Im Zentrum der Kritik stand die weiterhin schleppende Umsetzung der neuen staatlichen Förderung für Elektroautos. Zwar habe die Bundesregierung grundsätzlich anerkannt, dass der Markthochlauf ohne Unterstützung kaum gelingen könne, doch fehlten bislang konkrete, verlässliche Rahmenbedingungen. Der ZDK mahnte deshalb ein deutlich höheres Umsetzungstempo an und machte klar, dass weitere Verzögerungen den Markt zusätzlich lähmen könnten. Dies griff auch kfzgewerbe.de auf, wonach der Verband betonte, dass Förderprogramme nur dann wirken, wenn sie verständlich, planbar und dauerhaft angelegt sind – sowohl für Verbraucher als auch für den Handel. Zudem dürfte der Wertverlust der Fahrzeuge durch die Förderung höher ausfallen als die Förderung selbst, befürchtet der Verband.

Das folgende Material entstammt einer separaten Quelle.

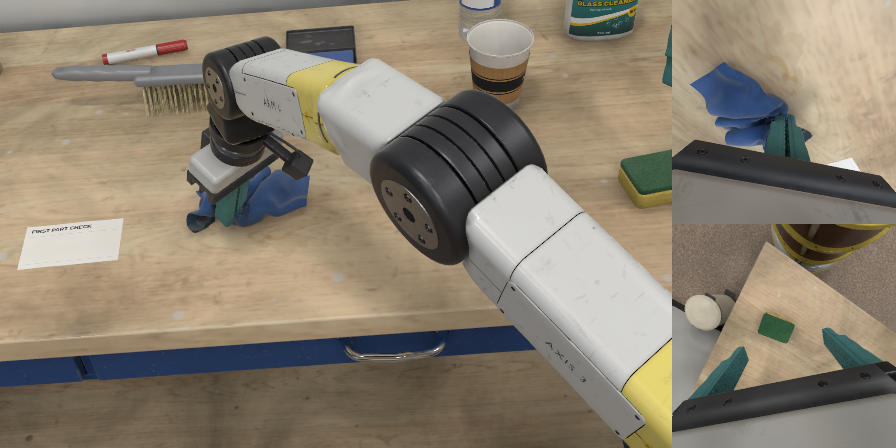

Dabei ging es dem ZDK weniger um kurzfristige Kaufanreize als um langfristige Planungssicherheit. Autohäuser müssten entscheiden, in Ladeinfrastruktur, Schulungen und neue Geschäftsmodelle zu investieren. Ohne klare politische Leitplanken werde diese Bereitschaft jedoch zunehmend ausgebremst. Gleichzeitig warnte der Verband davor, Elektromobilität gegen andere Antriebsformen auszuspielen. Stattdessen brauche es technologieoffene Lösungen, die wirtschaftliche Realität und Klimaziele zusammenbringen.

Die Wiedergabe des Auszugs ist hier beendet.